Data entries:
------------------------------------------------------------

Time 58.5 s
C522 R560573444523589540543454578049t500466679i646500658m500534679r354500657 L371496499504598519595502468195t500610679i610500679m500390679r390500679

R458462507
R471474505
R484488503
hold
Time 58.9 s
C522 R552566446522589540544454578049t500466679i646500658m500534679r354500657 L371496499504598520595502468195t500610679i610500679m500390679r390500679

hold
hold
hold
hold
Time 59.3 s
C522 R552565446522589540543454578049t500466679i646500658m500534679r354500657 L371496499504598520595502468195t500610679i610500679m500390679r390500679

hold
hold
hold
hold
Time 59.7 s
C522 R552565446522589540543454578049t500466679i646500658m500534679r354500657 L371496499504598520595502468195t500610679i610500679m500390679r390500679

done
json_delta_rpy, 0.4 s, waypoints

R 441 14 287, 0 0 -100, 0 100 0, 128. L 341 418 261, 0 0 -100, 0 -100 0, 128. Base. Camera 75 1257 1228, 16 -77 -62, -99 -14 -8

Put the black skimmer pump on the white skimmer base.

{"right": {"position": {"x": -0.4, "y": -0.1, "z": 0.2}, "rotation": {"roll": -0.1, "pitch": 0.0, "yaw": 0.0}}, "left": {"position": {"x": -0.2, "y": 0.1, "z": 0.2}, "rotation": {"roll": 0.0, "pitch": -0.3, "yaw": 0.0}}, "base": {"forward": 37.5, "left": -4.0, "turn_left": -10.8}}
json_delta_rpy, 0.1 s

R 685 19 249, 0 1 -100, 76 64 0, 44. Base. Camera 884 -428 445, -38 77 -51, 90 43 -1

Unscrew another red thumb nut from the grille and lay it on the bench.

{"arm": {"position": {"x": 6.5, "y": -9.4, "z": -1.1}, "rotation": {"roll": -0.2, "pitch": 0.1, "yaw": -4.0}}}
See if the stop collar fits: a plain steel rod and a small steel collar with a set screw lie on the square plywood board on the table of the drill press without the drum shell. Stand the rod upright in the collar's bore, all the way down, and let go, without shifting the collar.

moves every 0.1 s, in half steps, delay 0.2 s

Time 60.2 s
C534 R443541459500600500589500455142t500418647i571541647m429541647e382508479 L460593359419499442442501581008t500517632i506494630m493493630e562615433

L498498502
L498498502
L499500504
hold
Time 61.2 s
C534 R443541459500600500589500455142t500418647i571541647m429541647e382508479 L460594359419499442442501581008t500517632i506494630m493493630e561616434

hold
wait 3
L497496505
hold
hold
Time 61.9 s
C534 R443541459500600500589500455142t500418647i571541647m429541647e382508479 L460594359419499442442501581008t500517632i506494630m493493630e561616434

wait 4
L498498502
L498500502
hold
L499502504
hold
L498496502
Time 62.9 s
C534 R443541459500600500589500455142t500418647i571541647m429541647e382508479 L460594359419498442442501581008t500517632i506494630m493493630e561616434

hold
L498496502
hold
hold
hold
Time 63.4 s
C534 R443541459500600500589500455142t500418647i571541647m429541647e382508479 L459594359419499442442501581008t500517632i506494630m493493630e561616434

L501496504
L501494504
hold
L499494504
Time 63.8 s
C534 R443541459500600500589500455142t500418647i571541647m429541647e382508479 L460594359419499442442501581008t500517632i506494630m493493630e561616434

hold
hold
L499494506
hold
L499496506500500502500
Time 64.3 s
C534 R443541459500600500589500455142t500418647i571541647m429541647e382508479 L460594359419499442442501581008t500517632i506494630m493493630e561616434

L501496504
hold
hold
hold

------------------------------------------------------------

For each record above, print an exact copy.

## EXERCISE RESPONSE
Time 58.5 s
C522 R560573444523589540543454578049t500466679i646500658m500534679r354500657 L371496499504598519595502468195t500610679i610500679m500390679r390500679

R458462507
R471474505
R484488503
hold
Time 58.9 s
C522 R552566446522589540544454578049t500466679i646500658m500534679r354500657 L371496499504598520595502468195t500610679i610500679m500390679r390500679

hold
hold
hold
hold
Time 59.3 s
C522 R552565446522589540543454578049t500466679i646500658m500534679r354500657 L371496499504598520595502468195t500610679i610500679m500390679r390500679

hold
hold
hold
hold
Time 59.7 s
C522 R552565446522589540543454578049t500466679i646500658m500534679r354500657 L371496499504598520595502468195t500610679i610500679m500390679r390500679

done
json_delta_rpy, 0.4 s, waypoints

R 441 14 287, 0 0 -100, 0 100 0, 128. L 341 418 261, 0 0 -100, 0 -100 0, 128. Base. Camera 75 1257 1228, 16 -77 -62, -99 -14 -8

Put the black skimmer pump on the white skimmer base.

{"right": {"position": {"x": -0.4, "y": -0.1, "z": 0.2}, "rotation": {"roll": -0.1, "pitch": 0.0, "yaw": 0.0}}, "left": {"position": {"x": -0.2, "y": 0.1, "z": 0.2}, "rotation": {"roll": 0.0, "pitch": -0.3, "yaw": 0.0}}, "base": {"forward": 37.5, "left": -4.0, "turn_left": -10.8}}
json_delta_rpy, 0.1 s

R 685 19 249, 0 1 -100, 76 64 0, 44. Base. Camera 884 -428 445, -38 77 -51, 90 43 -1

Unscrew another red thumb nut from the grille and lay it on the bench.

{"arm": {"position": {"x": 6.5, "y": -9.4, "z": -1.1}, "rotation": {"roll": -0.2, "pitch": 0.1, "yaw": -4.0}}}
See if the stop collar fits: a plain steel rod and a small steel collar with a set screw lie on the square plywood board on the table of the drill press without the drum shell. Stand the rod upright in the collar's bore, all the way down, and let go, without shifting the collar.

moves every 0.1 s, in half steps, delay 0.2 s

Time 60.2 s
C534 R443541459500600500589500455142t500418647i571541647m429541647e382508479 L460593359419499442442501581008t500517632i506494630m493493630e562615433

L498498502
L498498502
L499500504
hold
Time 61.2 s
C534 R443541459500600500589500455142t500418647i571541647m429541647e382508479 L460594359419499442442501581008t500517632i506494630m493493630e561616434

hold
wait 3
L497496505
hold
hold
Time 61.9 s
C534 R443541459500600500589500455142t500418647i571541647m429541647e382508479 L460594359419499442442501581008t500517632i506494630m493493630e561616434

wait 4
L498498502
L498500502
hold
L499502504
hold
L498496502
Time 62.9 s
C534 R443541459500600500589500455142t500418647i571541647m429541647e382508479 L460594359419498442442501581008t500517632i506494630m493493630e561616434

hold
L498496502
hold
hold
hold
Time 63.4 s
C534 R443541459500600500589500455142t500418647i571541647m429541647e382508479 L459594359419499442442501581008t500517632i506494630m493493630e561616434

L501496504
L501494504
hold
L499494504
Time 63.8 s
C534 R443541459500600500589500455142t500418647i571541647m429541647e382508479 L460594359419499442442501581008t500517632i506494630m493493630e561616434

hold
hold
L499494506
hold
L499496506500500502500
Time 64.3 s
C534 R443541459500600500589500455142t500418647i571541647m429541647e382508479 L460594359419499442442501581008t500517632i506494630m493493630e561616434

L501496504
hold
hold
hold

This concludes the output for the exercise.